SLINGSHOT

LABA IS NAMED ONE OF AMERICA’S  TOP 82 INNOVATIVE JEWISH ORGANIZATIONS
Tenth Annual Slingshot Guide Highlights the Best of the Thriving Jewish Nonprofit World

selected-national guide slingshot-14-15LABA: A Laboratory for Jewish Culture has been named one of North America’s top 82 innovative Jewish organizations in the tenth annual Slingshot Guide. Selected from among hundreds of finalists reviewed by 112 professionals with expertise in grant-making and Jewish communal life, the Guide chose LABA because of our cutting-edge work combining contemporary culture and ancient texts. 

The Guide has become a go-to resource for volunteers, activists and donors looking for new opportunities and projects that, through their innovative nature, will ensure the Jewish community remains relevant and thriving.

The organizations included in the Guide are driving the future of Jewish life and engagement by motivating new audiences to participate in their work and responding to the needs of individuals and communities – both within and beyond the Jewish community – as never before.

LABA is under the artistic direction of theater director Ronit Muszkatblit and writer Elissa Strauss. Work created through LABA has gone on to appear at the Brooklyn Academy of Music, published in the New Yorker, and shown in prominent art and theater festivals around the world.

We could say more about why we think LABA special, but we thought it would be best to let our artist fellows explain for themselves.

“In many ways, LABA gave a small dose of the sense of community and the fundamental tenets of Jewish religious life that seems inauthentic in many of the 21st century Jewish communities in the USA that I have experienced. LABA authentically and unselfconsciously united community with spiritual thinking in an informal yet rigorous way. It felt seamless. I can’t thank you enough for providing that opportunity.”

Anita Glesta, Visual Artist and LABA Fellow (2011-2012)

What I enjoyed most about LABA, aside from the kinetic combination of creative personalities, was the study of surreal, absurd, horrific and/or maddening texts shorn of the moralistic mumbo jumbo that is traditionally used to desiccate Jewish literature.  The educators dove into ancient texts and grabbed the essential hyperreal, contradictory and captivating narratives at their heart, making connections between texts that illuminated themes, contexts and the best and worst kinds of perversions.  We were left with sketches and stories that provided an amazing foundation for all kinds of creativity.

Eli Valley, Graphic Novelist and LABA Fellow (2012-2013)
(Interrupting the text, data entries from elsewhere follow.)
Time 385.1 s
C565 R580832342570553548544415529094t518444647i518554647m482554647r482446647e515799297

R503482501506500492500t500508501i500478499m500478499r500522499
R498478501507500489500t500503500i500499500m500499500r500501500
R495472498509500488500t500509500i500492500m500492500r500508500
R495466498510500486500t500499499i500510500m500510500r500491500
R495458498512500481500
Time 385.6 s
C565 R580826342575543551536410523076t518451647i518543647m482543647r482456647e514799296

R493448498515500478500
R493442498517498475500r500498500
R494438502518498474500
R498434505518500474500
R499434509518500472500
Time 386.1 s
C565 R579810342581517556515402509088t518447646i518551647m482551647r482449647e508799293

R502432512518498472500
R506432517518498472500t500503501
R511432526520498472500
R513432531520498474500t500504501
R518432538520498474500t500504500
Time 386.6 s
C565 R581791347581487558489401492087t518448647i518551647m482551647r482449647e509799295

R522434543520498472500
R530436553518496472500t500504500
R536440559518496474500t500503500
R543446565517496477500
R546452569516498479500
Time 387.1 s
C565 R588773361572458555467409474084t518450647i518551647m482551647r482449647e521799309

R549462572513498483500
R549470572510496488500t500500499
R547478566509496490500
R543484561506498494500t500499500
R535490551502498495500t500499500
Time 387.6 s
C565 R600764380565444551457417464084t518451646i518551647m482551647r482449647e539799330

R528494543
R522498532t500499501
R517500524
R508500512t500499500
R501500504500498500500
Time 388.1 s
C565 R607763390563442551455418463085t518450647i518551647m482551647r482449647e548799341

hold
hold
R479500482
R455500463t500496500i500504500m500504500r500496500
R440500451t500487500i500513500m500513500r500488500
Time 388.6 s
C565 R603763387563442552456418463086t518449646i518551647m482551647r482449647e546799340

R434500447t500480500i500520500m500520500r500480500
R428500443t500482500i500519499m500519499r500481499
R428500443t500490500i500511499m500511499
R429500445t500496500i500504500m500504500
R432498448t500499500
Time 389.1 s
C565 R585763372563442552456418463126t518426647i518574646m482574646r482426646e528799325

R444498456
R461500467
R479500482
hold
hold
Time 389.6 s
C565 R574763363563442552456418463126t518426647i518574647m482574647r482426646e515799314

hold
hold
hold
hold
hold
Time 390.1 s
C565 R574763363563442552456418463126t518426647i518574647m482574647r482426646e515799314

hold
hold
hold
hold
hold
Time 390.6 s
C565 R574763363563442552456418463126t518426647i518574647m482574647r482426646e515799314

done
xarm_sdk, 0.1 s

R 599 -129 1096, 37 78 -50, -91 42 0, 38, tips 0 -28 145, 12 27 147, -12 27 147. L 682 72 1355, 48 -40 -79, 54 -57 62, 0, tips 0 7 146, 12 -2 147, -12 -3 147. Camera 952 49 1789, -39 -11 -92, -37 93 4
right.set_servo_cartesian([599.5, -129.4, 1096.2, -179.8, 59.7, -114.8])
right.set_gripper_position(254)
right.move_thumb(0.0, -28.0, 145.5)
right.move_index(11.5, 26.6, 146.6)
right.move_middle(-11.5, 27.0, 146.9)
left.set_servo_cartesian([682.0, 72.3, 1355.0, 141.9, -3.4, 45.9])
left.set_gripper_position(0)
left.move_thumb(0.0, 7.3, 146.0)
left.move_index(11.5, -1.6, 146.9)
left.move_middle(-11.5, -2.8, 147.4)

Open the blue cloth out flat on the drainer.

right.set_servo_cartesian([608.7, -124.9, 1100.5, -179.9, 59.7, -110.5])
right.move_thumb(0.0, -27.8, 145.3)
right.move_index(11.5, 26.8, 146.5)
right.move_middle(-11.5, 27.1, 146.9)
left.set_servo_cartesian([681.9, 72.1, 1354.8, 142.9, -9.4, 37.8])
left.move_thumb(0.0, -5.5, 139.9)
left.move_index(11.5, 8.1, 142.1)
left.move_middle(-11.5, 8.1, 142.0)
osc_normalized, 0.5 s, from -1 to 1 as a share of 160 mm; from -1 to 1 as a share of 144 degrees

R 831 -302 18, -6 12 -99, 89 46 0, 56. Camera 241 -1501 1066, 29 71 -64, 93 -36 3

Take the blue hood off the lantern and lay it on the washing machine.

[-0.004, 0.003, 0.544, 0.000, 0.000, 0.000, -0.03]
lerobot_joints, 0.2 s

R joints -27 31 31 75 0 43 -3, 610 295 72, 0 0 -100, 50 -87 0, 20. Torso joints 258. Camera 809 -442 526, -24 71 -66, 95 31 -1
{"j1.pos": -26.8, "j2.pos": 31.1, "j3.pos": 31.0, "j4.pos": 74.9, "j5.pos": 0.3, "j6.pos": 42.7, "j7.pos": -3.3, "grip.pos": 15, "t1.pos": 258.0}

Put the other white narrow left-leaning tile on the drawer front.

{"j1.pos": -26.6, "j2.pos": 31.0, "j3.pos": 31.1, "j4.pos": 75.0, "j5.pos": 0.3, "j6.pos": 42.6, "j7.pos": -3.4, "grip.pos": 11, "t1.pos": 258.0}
LABA was a very meaningful experience for me. I think of myself as being very Jewish internally but in a non-American way. … I was born in Russia and had no Jewish education. Hence I express my Jewishness through intellectualism rather than ritual observance, and also through certain psychological attitudes. I do a lot with numbers. I do a lot with philosophy of language. When I go to services (on the High Holy Days) I am off on the side because I can’t read Hebrew and I don’t know prayers–and even if I knew prayers, it’s not like I can say them and mean them simultaneously–but also because I find it hard to assimilate myself into the congregation. I find such alienation painful. I’ve always wanted to be a part of a Jewish community, and especially to be a member of a study group. LABA made that possible: it was really exhilarating for me to come every third Monday and to take part in the study sessions with my peers. At the same time, I feel I benefited artistically both from exposure to their work and also from the [work I generated], which made me try new linguistic constraints and look at my writing from a new angle. Finally, as a professor, I really appreciated how the LABA instructors worked with textual interpretation. Their exegetic techniques, very different from what I am used to, showed me how to use imagination while performing close reading and exposed me to criteria and models of rigor that struck me as very fruitful.